Some people have even speculated about whether in the future pilots will be needed at all and that the human factor is more fallible than a computer. The argument goes like this:

Three pilots, two pilots, one pilot, no pilot. Which would you rather have in a machine that can carry anything from 60 to 600 people—and be destroyed by one unhinged person? As we behold the horror of what Andreas Lubitz visited on the 149 other souls on Germanwings Flight 9525 it is a salutary question to ask.

In the eyes of technical optimists 3-2-1-0 is the evolutionary line of piloting in the jet age. At the beginning, in the 1950s, there were three people in the cockpit: the captain, the first officer, and the flight engineer. The flight engineer sat behind the pilots and to one side, staring at a bank of dials.

These days, looking back on that time, sometimes with derision, we call that the clockwork cockpit. In the analog age the flight instruments were unchanged from the days of Lindbergh, except that there were many more of them. So the flight engineer had to watch them all, flick switches, press buttons.

Then in the 1960s came the first single-aisle airliner capable of carrying more than 150 people designed to fly with just a captain and first officer, the Boeing 737. But not so fast. There was much bleating from aircrews and the unions that took care of flight engineers. You couldn’t possibly be safe with just two guys up front.

The 737’s cockpit was basically the same in dimensions as Boeing’s first jets, the 707 and the 727, which had three guys (always guys then) at the sharp end. But the 737’s instrumentation had been shrunk to dashboard size and, argued Boeing and the airlines, it could be safely monitored with two pilots. The bean counters loved the numbers and, of course, they won.

It seems strange now that there was ever any fuss about that.

That being said, larger twin-aisle airliners often carry more than two pilots on long-haul routes. There can be a third relief pilot in the cabin who takes over, or a checking pilot in a jump seat behind the captain and copilot to assess their performance.
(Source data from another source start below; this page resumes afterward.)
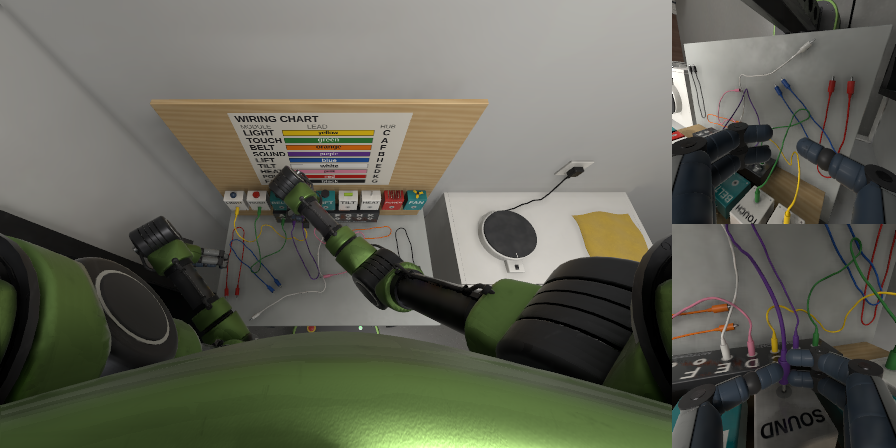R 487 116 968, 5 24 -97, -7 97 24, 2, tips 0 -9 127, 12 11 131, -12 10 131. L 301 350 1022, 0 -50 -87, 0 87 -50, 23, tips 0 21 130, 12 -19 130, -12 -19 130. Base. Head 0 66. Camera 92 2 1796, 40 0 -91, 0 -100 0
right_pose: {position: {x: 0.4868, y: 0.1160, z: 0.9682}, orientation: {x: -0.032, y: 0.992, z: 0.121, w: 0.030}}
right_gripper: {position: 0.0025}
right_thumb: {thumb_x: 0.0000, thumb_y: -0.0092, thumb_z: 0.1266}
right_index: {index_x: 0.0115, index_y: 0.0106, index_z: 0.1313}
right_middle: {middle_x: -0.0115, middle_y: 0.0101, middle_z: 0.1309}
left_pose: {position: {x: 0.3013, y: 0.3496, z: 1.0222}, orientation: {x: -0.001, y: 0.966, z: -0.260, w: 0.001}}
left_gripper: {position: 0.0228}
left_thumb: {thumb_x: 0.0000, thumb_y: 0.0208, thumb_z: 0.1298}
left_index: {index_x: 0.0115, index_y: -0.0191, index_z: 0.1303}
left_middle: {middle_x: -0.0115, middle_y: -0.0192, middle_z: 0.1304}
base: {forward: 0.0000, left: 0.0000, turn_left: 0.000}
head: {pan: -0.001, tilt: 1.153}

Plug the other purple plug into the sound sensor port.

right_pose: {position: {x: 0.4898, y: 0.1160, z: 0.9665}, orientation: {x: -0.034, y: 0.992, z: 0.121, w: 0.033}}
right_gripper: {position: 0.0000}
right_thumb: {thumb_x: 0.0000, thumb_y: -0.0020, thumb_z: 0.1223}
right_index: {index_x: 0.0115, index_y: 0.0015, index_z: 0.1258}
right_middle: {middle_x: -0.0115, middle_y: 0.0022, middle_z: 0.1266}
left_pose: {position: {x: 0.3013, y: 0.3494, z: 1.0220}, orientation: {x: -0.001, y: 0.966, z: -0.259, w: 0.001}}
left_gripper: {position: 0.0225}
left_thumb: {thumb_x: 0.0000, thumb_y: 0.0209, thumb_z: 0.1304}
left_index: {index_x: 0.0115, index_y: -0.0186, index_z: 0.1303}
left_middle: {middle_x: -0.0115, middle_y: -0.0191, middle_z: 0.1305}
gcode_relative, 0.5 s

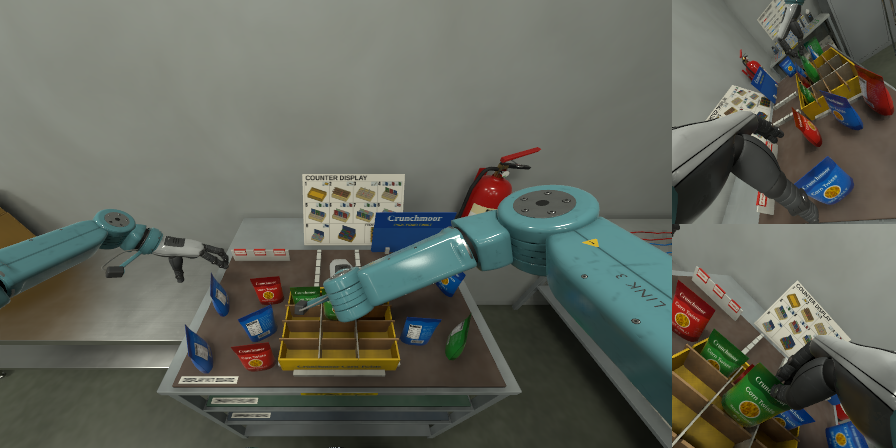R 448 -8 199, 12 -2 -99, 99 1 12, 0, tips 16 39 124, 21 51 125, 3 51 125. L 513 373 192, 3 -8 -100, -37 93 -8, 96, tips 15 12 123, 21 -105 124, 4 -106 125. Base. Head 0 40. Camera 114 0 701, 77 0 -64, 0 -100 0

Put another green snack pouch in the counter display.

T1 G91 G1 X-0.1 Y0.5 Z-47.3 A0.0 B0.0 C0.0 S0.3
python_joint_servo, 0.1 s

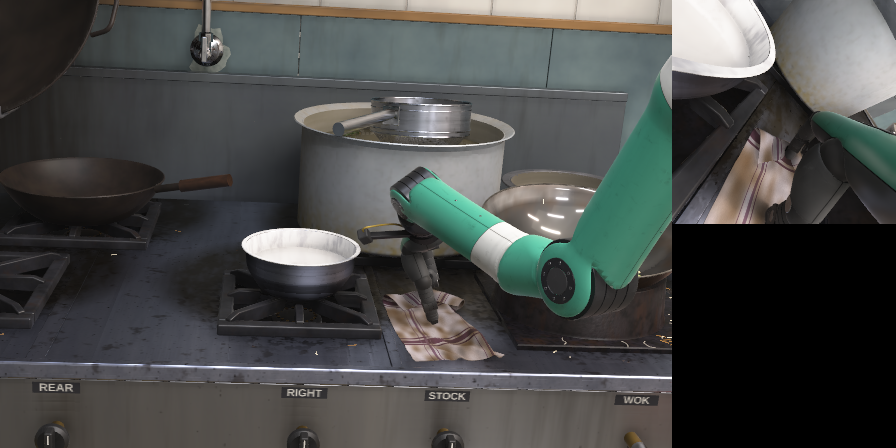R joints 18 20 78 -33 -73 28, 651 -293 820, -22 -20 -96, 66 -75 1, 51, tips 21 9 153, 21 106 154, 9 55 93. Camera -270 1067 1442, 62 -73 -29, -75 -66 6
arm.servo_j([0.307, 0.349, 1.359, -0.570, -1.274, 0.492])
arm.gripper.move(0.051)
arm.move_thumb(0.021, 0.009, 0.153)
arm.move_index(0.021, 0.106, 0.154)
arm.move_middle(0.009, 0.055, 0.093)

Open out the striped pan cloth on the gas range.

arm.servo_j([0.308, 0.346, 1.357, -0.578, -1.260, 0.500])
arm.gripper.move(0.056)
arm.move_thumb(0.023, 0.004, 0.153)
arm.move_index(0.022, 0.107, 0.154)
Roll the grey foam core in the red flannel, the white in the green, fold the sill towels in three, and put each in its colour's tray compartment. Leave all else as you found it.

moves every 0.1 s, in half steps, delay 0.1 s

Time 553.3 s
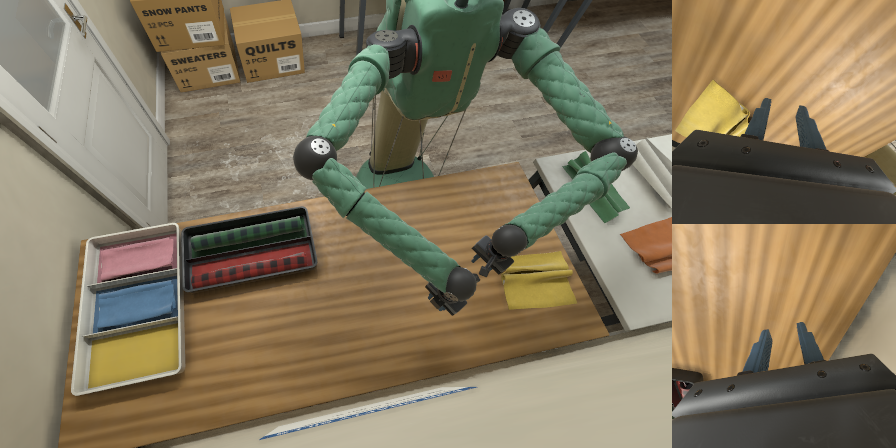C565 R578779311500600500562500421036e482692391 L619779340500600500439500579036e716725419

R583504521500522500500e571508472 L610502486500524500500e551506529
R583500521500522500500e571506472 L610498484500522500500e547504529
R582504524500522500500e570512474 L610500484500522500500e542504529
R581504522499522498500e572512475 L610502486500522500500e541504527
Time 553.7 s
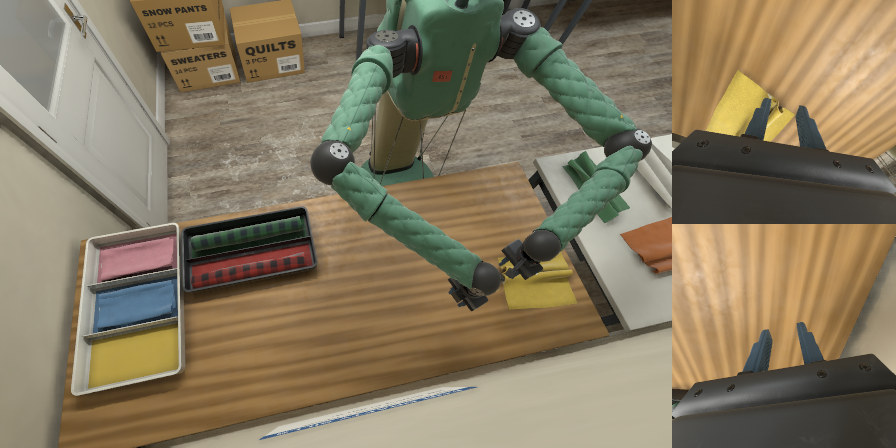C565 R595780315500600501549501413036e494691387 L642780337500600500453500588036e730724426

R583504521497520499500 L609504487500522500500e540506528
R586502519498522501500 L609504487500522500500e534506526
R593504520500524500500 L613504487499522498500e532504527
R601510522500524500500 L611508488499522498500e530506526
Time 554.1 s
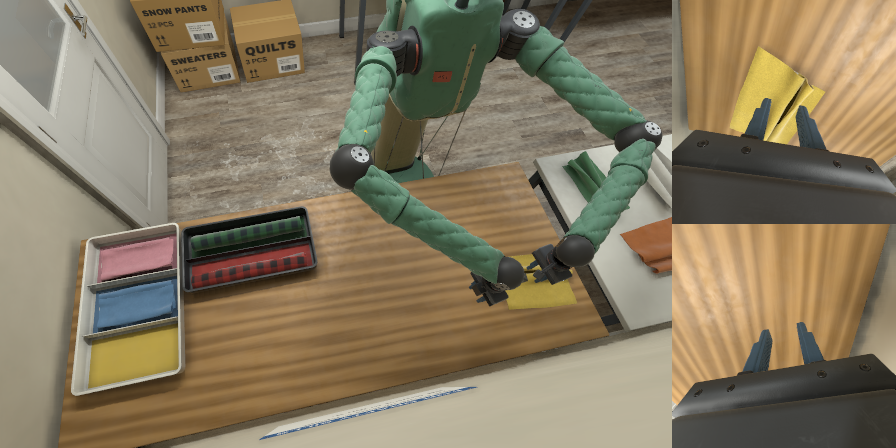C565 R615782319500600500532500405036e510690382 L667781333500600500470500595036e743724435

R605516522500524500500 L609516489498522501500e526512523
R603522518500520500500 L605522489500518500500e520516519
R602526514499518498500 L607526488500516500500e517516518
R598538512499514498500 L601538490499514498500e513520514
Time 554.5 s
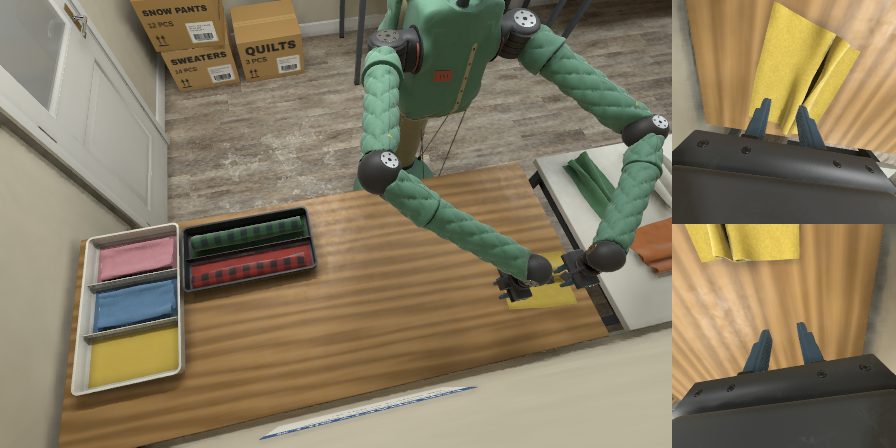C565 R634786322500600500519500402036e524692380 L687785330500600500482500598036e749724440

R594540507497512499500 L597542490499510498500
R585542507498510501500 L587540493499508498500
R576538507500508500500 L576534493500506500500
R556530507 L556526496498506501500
In one extremely lucky case there were five pilots (including a checking pilot and relief pilots) aboard a Qantas Airbus A380 that suffered a disastrous engine failure on its way up from Singapore and made it safely back to the earth only because all five were there to nurse its instruments and controls.

But even having three pilots does not necessarily stave off disaster. When Air France Flight 447, an Airbus A330, hit trouble over the south Atlantic in 2009 the captain had left the cockpit, as apparently was the custom, and the airplane was being flown by the least experienced of the two copilots. That pilot, caught unawares by instrument failures, lost control and even though the captain got back into the cockpit it was too late to save the Airbus, which stalled and fell from 36,000 feet into the ocean.

But there are always futurists with Panglossian views of the redundancy of humans and the marvels of robots. Some dreamers have, for example, promoted the idea that with automated flight decks being so wonderful only one pilot would suffice, and he would be reduced to being, basically, a monitor watching over things while the computers did all the flying, from leaving the departure gate to reaching the destination gate.

Then, of course, there are the total tech believers. Remove people entirely, just like we already do in many automated commuter rail systems. Or take driverless cars, which are being touted as ready for trials—in theory the roads are a much more demanding environment than the skies, and roads don’t have air traffic controllers. The computers are much safer say the techies. They don’t make mistakes, only humans do that.

Well, our grandchildren may come to that place. Our grandchildren may live to be 150 years old and have brain replacements, following all the other organ replacements. But I’m damned sure that right now nobody of sober disposition will argue for the cockpit containing no humans at all.

Editor's Note: This story has been updated throughout.